A Must-learn technique for protecting your back


Many of you have probably heard enough about having a correct posture to protect your back. While that is important, there is another technique that is equally important but is always being missed. Studies have pointed out that when people with lower back pain do any movement, such as lifting a heavy object, there is a delay in response in the core muscle activation as compared to a healthy back. This delayed response leads to a decrease in the stability of the lower back during spine movements, which makes them prone to injury. These core muscles refer to all the muscles that support the spine, including the abdominal muscles, back muscles, muscles between vertebrae, and more. But the good news is that we can activate our core muscles consciously and change that phenomenon with simple exercises.


The secret to protecting your lower back is to know how to contract your core muscles slightly and keep your lower back straight before doing any movement!


How to contract the core muscles?

Imagine your abs are about to get punched, we usually contract the core a little bit hoping to reduce the force of the punch, and that is what we need to practice before each move. You do not need to contract too tight, because studies have shown that we only need 10% of the contraction to increase the stability of the lower back, and thus provide protection.

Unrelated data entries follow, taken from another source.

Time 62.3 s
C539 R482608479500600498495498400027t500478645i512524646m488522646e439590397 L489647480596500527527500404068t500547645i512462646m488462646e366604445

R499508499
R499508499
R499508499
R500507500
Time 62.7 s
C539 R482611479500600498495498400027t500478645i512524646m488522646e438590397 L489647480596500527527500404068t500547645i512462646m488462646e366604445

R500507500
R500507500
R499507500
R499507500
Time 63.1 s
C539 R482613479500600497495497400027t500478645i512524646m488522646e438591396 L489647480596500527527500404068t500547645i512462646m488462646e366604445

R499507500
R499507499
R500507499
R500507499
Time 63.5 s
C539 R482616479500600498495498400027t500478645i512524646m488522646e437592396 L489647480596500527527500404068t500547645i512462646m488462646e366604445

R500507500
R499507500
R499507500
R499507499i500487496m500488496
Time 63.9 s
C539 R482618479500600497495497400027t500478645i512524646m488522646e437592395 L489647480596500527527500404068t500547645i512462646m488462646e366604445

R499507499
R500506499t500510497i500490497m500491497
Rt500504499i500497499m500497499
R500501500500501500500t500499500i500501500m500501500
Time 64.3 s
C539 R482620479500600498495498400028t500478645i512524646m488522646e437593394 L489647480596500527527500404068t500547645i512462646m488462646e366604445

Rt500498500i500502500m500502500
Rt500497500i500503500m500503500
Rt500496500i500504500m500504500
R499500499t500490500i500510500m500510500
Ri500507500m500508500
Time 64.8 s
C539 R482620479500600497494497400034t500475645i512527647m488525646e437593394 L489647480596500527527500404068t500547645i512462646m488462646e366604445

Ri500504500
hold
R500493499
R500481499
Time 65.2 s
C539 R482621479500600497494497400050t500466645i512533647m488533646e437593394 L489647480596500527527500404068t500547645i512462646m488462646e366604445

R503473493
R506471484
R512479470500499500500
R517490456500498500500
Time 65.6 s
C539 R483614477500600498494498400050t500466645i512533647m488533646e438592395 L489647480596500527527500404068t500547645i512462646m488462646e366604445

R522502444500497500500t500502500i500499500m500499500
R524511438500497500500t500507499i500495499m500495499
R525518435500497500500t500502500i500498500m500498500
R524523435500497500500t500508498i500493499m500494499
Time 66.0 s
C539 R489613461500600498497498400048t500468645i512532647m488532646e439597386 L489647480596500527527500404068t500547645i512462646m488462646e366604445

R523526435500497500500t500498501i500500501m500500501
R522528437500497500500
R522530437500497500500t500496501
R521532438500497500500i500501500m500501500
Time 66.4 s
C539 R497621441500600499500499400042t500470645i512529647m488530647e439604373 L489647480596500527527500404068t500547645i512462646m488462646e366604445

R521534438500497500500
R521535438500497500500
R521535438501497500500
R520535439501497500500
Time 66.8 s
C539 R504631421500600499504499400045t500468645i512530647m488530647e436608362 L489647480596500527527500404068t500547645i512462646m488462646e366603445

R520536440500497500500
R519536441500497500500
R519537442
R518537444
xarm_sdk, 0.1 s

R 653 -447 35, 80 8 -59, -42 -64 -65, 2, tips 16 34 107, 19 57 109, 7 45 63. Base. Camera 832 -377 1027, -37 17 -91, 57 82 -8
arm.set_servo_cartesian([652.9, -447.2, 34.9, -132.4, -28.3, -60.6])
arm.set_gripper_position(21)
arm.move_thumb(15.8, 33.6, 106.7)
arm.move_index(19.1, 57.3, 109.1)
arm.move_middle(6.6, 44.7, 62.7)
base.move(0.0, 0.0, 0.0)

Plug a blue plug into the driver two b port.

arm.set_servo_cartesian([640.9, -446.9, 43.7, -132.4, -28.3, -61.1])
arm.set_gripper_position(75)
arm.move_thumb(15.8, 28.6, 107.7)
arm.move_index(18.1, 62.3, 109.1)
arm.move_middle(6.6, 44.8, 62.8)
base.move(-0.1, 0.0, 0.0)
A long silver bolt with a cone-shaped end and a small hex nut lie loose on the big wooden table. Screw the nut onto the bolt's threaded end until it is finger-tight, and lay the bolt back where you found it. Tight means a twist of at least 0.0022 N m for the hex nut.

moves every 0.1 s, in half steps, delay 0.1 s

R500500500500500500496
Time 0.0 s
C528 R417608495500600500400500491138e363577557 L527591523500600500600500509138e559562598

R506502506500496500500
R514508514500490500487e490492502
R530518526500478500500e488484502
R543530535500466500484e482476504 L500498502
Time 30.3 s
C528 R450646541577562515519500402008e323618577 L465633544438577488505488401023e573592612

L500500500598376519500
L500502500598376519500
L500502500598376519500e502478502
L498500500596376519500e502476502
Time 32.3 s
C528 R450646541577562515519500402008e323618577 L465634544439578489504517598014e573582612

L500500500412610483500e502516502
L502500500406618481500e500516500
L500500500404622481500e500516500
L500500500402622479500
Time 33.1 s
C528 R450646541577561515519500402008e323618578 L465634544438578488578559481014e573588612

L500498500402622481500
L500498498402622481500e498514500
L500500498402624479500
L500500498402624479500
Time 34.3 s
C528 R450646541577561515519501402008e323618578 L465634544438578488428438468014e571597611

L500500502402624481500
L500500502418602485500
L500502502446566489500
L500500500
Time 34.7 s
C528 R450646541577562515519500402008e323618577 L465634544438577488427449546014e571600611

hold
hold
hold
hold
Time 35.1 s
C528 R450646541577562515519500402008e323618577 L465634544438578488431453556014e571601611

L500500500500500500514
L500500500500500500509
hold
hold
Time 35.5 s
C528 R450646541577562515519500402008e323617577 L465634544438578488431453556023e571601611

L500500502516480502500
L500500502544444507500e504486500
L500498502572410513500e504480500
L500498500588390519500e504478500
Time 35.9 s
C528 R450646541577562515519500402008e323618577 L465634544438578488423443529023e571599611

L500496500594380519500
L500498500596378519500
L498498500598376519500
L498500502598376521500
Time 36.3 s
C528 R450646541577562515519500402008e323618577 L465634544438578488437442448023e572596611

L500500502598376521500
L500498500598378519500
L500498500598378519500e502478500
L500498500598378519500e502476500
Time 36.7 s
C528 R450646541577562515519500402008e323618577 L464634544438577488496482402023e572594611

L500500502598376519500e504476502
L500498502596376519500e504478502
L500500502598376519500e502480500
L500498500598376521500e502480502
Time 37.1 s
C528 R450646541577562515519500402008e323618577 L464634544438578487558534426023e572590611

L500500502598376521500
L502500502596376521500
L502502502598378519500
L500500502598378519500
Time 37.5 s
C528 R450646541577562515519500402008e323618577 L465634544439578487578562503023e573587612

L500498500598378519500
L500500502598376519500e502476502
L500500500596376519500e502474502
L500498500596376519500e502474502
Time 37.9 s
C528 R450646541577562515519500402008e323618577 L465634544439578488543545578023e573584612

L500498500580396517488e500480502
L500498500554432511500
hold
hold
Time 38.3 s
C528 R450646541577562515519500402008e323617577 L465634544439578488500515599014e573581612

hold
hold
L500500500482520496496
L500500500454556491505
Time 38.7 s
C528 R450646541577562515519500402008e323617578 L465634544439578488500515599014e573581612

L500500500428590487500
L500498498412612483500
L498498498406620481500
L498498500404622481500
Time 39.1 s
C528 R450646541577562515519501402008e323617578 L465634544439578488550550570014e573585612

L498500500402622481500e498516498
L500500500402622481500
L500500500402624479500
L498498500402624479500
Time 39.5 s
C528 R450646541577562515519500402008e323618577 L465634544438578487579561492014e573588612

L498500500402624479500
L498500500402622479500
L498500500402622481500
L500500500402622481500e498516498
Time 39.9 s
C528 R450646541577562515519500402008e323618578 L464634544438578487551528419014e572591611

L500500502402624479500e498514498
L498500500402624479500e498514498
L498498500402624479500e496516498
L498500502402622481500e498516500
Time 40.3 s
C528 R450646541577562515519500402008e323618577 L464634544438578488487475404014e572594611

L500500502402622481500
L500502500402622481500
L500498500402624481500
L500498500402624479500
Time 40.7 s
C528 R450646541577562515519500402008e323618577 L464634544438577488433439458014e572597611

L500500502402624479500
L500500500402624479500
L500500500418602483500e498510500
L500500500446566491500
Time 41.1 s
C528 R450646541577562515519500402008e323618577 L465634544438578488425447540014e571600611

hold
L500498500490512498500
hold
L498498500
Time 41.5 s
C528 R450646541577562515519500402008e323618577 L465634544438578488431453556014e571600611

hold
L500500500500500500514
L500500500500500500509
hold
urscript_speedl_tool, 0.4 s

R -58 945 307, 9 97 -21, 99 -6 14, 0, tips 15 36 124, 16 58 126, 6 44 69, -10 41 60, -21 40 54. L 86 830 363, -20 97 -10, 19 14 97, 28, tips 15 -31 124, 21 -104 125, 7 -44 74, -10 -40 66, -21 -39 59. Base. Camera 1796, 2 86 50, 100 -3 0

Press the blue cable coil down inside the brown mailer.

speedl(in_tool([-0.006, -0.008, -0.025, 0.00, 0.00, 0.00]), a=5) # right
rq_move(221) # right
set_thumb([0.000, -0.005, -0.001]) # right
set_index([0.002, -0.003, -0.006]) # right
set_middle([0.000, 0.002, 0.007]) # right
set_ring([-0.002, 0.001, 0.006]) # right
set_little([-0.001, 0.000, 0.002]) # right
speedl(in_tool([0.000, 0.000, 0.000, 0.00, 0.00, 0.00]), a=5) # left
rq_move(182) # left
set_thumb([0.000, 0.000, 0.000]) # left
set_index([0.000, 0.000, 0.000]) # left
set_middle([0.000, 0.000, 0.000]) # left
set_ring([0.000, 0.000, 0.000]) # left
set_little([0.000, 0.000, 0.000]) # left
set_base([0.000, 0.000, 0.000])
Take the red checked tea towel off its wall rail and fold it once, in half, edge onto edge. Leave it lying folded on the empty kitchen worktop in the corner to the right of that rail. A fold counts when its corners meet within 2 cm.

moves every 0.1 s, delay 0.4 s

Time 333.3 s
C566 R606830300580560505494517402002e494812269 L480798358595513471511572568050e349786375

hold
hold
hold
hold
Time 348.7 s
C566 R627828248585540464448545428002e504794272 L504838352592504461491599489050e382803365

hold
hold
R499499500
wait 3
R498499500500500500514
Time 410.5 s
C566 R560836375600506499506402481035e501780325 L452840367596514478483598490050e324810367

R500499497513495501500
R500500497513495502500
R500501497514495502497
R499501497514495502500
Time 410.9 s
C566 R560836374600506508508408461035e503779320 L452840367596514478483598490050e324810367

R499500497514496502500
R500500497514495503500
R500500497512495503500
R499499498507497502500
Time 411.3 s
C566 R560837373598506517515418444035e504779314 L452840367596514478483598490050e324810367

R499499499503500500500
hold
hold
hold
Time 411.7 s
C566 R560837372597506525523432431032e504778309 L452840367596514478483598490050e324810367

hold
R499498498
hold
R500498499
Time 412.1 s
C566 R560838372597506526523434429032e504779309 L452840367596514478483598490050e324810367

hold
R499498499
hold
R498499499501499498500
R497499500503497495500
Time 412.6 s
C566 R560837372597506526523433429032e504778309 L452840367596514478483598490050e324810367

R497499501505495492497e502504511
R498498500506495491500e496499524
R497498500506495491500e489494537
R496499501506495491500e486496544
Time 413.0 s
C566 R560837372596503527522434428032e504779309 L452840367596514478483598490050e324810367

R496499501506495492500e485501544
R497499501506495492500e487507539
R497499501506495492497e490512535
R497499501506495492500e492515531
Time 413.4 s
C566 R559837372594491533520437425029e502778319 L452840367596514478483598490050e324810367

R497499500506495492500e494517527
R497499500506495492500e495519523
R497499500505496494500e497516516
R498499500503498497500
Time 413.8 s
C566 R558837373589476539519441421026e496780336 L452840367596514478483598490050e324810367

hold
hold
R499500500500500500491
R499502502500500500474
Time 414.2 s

Now that you know the secret tip for providing support to your spine, it's time to apply it! Here are some exercises we can do to practice.


1. Lifting Technique

- First use the secret tip: Contract the core muscles

- Squat: Bend your knees and hips to get closer to the object. When practicing this step, you can place your hands on your lower back to feel your spine and make sure your lower back is not bent.

- Lift: Engage the hip and leg muscles to lift up while contracting the core muscles slightly

- *You don't have to use heavy objects when you are practicing, you may use a table or bench to press up to practice

- Do 2 sets of 10 reps per day.


Reminder:

- Squat down next to an object instead of bending at the waist to lift

- Keep objects close to the body to reduce the force used by the body


2. Technique for picking up things on the ground

- Place one hand on the wall or table/stool near the item to be picked up for support

- First use the secret tip: Contract the core muscles

- Lean down at hip joint: Stand on one leg, bend your knee slightly, and slowly bend forward from your hip. Extend your other leg back and lean your chest toward the floor. When practicing this step, you can place your hands on your lower back to feel your spine and make sure your lower back is not bent.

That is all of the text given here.